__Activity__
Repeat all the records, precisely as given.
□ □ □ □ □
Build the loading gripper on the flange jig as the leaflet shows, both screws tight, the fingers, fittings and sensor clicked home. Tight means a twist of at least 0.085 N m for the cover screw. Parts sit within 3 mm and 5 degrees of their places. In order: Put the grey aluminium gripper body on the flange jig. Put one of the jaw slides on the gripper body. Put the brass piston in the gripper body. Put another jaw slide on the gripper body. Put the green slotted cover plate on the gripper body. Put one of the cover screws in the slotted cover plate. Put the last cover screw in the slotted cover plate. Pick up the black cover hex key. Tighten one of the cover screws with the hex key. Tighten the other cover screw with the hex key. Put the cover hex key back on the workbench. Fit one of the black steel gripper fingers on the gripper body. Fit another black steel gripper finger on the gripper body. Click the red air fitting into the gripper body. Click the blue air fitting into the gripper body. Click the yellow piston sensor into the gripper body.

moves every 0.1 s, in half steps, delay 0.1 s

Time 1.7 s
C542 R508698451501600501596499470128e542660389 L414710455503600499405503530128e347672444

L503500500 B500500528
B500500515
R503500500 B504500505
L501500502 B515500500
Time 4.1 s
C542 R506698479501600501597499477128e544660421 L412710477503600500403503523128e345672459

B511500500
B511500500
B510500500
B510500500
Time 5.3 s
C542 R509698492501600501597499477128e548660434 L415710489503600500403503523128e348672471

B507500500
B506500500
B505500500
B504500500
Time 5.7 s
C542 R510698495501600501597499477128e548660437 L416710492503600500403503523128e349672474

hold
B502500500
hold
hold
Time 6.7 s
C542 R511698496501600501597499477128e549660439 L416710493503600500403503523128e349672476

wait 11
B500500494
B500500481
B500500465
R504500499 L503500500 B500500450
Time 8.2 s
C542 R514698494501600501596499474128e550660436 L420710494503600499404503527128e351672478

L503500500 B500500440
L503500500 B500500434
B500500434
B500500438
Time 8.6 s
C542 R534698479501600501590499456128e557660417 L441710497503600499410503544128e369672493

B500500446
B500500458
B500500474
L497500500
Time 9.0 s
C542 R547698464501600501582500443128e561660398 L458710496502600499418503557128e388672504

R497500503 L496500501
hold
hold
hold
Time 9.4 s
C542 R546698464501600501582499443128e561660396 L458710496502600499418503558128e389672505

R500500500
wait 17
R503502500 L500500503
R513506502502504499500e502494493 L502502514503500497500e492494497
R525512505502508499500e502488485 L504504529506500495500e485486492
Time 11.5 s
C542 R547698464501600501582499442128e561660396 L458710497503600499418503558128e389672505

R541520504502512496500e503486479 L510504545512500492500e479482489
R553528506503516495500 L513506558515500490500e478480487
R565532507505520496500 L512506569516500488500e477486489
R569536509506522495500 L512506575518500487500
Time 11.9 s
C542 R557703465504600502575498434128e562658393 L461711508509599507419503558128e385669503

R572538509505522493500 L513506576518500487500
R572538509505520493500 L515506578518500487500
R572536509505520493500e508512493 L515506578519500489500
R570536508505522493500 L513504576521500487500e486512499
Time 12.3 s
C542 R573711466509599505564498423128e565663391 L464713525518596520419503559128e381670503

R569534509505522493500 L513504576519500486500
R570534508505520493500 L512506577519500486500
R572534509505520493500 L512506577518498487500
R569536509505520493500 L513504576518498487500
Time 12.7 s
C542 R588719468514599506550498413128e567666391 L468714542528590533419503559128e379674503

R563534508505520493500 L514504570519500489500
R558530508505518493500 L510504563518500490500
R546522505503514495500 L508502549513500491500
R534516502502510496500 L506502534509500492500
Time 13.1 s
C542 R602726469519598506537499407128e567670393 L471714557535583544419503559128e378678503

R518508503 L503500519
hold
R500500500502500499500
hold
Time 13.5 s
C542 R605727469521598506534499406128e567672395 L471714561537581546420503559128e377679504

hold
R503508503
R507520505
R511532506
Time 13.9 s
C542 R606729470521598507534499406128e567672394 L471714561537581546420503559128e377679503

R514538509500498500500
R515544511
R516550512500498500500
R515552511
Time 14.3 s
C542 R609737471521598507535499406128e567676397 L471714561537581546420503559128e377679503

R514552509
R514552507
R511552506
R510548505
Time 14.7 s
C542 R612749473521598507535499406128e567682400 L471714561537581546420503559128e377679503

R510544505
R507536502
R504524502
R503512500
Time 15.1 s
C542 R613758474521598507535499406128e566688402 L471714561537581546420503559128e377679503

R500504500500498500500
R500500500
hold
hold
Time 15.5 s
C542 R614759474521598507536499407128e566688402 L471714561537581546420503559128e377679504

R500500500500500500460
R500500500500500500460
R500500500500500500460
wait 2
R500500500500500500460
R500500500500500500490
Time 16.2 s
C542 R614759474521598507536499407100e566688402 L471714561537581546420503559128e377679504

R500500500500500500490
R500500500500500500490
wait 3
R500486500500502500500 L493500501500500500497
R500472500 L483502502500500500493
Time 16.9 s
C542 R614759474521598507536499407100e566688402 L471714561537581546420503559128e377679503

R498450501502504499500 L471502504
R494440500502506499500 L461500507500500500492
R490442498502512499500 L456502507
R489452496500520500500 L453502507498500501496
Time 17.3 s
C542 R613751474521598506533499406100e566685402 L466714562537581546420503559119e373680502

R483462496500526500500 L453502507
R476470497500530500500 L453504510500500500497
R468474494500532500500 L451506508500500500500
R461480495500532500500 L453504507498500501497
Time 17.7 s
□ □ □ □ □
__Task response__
Build the loading gripper on the flange jig as the leaflet shows, both screws tight, the fingers, fittings and sensor clicked home. Tight means a twist of at least 0.085 N m for the cover screw. Parts sit within 3 mm and 5 degrees of their places. In order: Put the grey aluminium gripper body on the flange jig. Put one of the jaw slides on the gripper body. Put the brass piston in the gripper body. Put another jaw slide on the gripper body. Put the green slotted cover plate on the gripper body. Put one of the cover screws in the slotted cover plate. Put the last cover screw in the slotted cover plate. Pick up the black cover hex key. Tighten one of the cover screws with the hex key. Tighten the other cover screw with the hex key. Put the cover hex key back on the workbench. Fit one of the black steel gripper fingers on the gripper body. Fit another black steel gripper finger on the gripper body. Click the red air fitting into the gripper body. Click the blue air fitting into the gripper body. Click the yellow piston sensor into the gripper body.

moves every 0.1 s, in half steps, delay 0.1 s

Time 1.7 s
C542 R508698451501600501596499470128e542660389 L414710455503600499405503530128e347672444

L503500500 B500500528
B500500515
R503500500 B504500505
L501500502 B515500500
Time 4.1 s
C542 R506698479501600501597499477128e544660421 L412710477503600500403503523128e345672459

B511500500
B511500500
B510500500
B510500500
Time 5.3 s
C542 R509698492501600501597499477128e548660434 L415710489503600500403503523128e348672471

B507500500
B506500500
B505500500
B504500500
Time 5.7 s
C542 R510698495501600501597499477128e548660437 L416710492503600500403503523128e349672474

hold
B502500500
hold
hold
Time 6.7 s
C542 R511698496501600501597499477128e549660439 L416710493503600500403503523128e349672476

wait 11
B500500494
B500500481
B500500465
R504500499 L503500500 B500500450
Time 8.2 s
C542 R514698494501600501596499474128e550660436 L420710494503600499404503527128e351672478

L503500500 B500500440
L503500500 B500500434
B500500434
B500500438
Time 8.6 s
C542 R534698479501600501590499456128e557660417 L441710497503600499410503544128e369672493

B500500446
B500500458
B500500474
L497500500
Time 9.0 s
C542 R547698464501600501582500443128e561660398 L458710496502600499418503557128e388672504

R497500503 L496500501
hold
hold
hold
Time 9.4 s
C542 R546698464501600501582499443128e561660396 L458710496502600499418503558128e389672505

R500500500
wait 17
R503502500 L500500503
R513506502502504499500e502494493 L502502514503500497500e492494497
R525512505502508499500e502488485 L504504529506500495500e485486492
Time 11.5 s
C542 R547698464501600501582499442128e561660396 L458710497503600499418503558128e389672505

R541520504502512496500e503486479 L510504545512500492500e479482489
R553528506503516495500 L513506558515500490500e478480487
R565532507505520496500 L512506569516500488500e477486489
R569536509506522495500 L512506575518500487500
Time 11.9 s
C542 R557703465504600502575498434128e562658393 L461711508509599507419503558128e385669503

R572538509505522493500 L513506576518500487500
R572538509505520493500 L515506578518500487500
R572536509505520493500e508512493 L515506578519500489500
R570536508505522493500 L513504576521500487500e486512499
Time 12.3 s
C542 R573711466509599505564498423128e565663391 L464713525518596520419503559128e381670503

R569534509505522493500 L513504576519500486500
R570534508505520493500 L512506577519500486500
R572534509505520493500 L512506577518498487500
R569536509505520493500 L513504576518498487500
Time 12.7 s
C542 R588719468514599506550498413128e567666391 L468714542528590533419503559128e379674503

R563534508505520493500 L514504570519500489500
R558530508505518493500 L510504563518500490500
R546522505503514495500 L508502549513500491500
R534516502502510496500 L506502534509500492500
Time 13.1 s
C542 R602726469519598506537499407128e567670393 L471714557535583544419503559128e378678503

R518508503 L503500519
hold
R500500500502500499500
hold
Time 13.5 s
C542 R605727469521598506534499406128e567672395 L471714561537581546420503559128e377679504

hold
R503508503
R507520505
R511532506
Time 13.9 s
C542 R606729470521598507534499406128e567672394 L471714561537581546420503559128e377679503

R514538509500498500500
R515544511
R516550512500498500500
R515552511
Time 14.3 s
C542 R609737471521598507535499406128e567676397 L471714561537581546420503559128e377679503

R514552509
R514552507
R511552506
R510548505
Time 14.7 s
C542 R612749473521598507535499406128e567682400 L471714561537581546420503559128e377679503

R510544505
R507536502
R504524502
R503512500
Time 15.1 s
C542 R613758474521598507535499406128e566688402 L471714561537581546420503559128e377679503

R500504500500498500500
R500500500
hold
hold
Time 15.5 s
C542 R614759474521598507536499407128e566688402 L471714561537581546420503559128e377679504

R500500500500500500460
R500500500500500500460
R500500500500500500460
wait 2
R500500500500500500460
R500500500500500500490
Time 16.2 s
C542 R614759474521598507536499407100e566688402 L471714561537581546420503559128e377679504

R500500500500500500490
R500500500500500500490
wait 3
R500486500500502500500 L493500501500500500497
R500472500 L483502502500500500493
Time 16.9 s
C542 R614759474521598507536499407100e566688402 L471714561537581546420503559128e377679503

R498450501502504499500 L471502504
R494440500502506499500 L461500507500500500492
R490442498502512499500 L456502507
R489452496500520500500 L453502507498500501496
Time 17.3 s
C542 R613751474521598506533499406100e566685402 L466714562537581546420503559119e373680502

R483462496500526500500 L453502507
R476470497500530500500 L453504510500500500497
R468474494500532500500 L451506508500500500500
R461480495500532500500 L453504507498500501497
Time 17.7 s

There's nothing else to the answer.